Symbols connect to us emotionally.
They’re powerful tools in relating ideologies that convey, challenge, and create culture.
Learning the Value of Culture
Gabe attributes the beginning of his business culture understanding to his father.
His dad was a thought leader in an industry where you’d least expect it, but was a man who loved his employees and taught his son that leading employees meant more than just paying them to do a job.
It was about having compassion for human beings that you have a duty to take care of.
It’s difficult to place an ROI on culture, but it undoubtedly impacts your business in a positive way.
Gabe found himself outside his element in his first leadership role at Dealerskins, but he knew what he could do was create a great culture.
This was more than values; it was a direction and a “why.”
Connecting your employees with the company’s reason to exist is where the values find their purpose and the people find their motivation.
And even then, without a robust understanding of how culture is perpetuated, it turns out that no amount of love and respect can save a culture that isn’t sustained when the key catalyst departs.
When he moved to the company we now know as Kasasa, Gabe quickly realized that it wasn’t enough to simply build great culture, but that this culture needed to transcend and outlive him.
Pursuing Great Culture
Gabe outlined four principles that help guide his employees in the workspace both as they interact with one another and engage their roles. They call the symbol for this the “Patch.”
This is where respect lives. Caring for others is one of the first principles and permeates the value system. Kindness is a key factor in work relationships.
For Kasasa, interdependence was originally symbolized by the skull and crossbones – the pirate band formed together to pillage and plunder – but eventually became a Spartan helmet to symbolize the strength of a phalanx.
Five Star Leadership
They expect results, just like a general at war. It seems often that values tend to dismiss the fact that this is a business. Incorporating this is key.
Great work is a necessity; capable adults do work they’re proud of. There’s nowhere to hide from bad work ethic.
There’s wisdom in the disharmony of these attributes, Gabe says. Although they’re deliberately designed to interact with one another, these attributes don’t always sync perfectly.
This requires wisdom from employees.
Gabe learned from past experiences.
He tells us the key components that would sustain this culture even if he walked away:
There has to be across-the-board executive buy in.
“You see cultures that are locked in the 1980’s despite having great people,” Gabe says.
He’s seen situations where innovative people come to him or others frustrated because executives are unchanging.
You need a very clear sense of why you company needs to exist.
What greater good are you doing in the world?

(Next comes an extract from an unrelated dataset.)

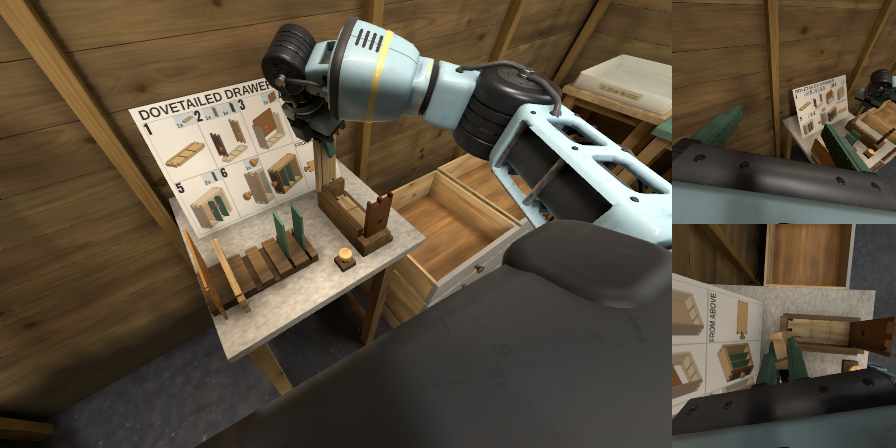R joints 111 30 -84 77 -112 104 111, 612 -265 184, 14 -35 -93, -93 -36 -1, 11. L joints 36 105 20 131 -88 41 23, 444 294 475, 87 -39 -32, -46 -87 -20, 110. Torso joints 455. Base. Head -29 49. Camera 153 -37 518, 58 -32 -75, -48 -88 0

While a paycheck may meet basic needs, in order to tap into what motivates people to give you their very best creativity they must feel that their work matters.
The way you create purpose in their minds is to give them the reason the company needs to exist.
Implement the changes.
It’s very important to know that this isn’t done all at once. Moreover, trying things that don’t work too often or over experimentation creates doubt. Gabe tries to avoid implementing too many things at one time.

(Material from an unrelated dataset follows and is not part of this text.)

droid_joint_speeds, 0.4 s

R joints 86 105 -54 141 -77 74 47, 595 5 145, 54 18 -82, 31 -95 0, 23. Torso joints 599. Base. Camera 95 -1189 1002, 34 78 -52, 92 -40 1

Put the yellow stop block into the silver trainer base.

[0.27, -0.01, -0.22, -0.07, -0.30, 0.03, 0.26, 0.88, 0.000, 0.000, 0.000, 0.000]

Create onboarding programs.
Gabe sits down with each new hire to talk to them over a cup of coffee about the company’s history and why it’s important. He also gets to know them.
They’ve also tried to create programs where employees can have an active voice in things like hiring and benevolence. It can’t all be about the CEO. It works so much better when employees raise their hand and say this is a problem they’re going to solve.
Throughout all of this, Gabe continually stresses the value of communicating directly with employees.
“I noticed the closer I was with somebody, the better they thought I was at my job,” Chris observes, “And the less I knew them, the worse they thought I did.”
People are more likely to fill in gaps with someone they don’t know because humans have a natural propensity to protect themselves.
Gabe tries to have a “lean into style” where he spends as much time as as possible explaining why he made certain decisions.
In the end, you’re in charge and you must make the difficult calls. However, the manner in which you do this not only instills faith or doubt in your employees, but certainly informs the culture you’re attempting to create.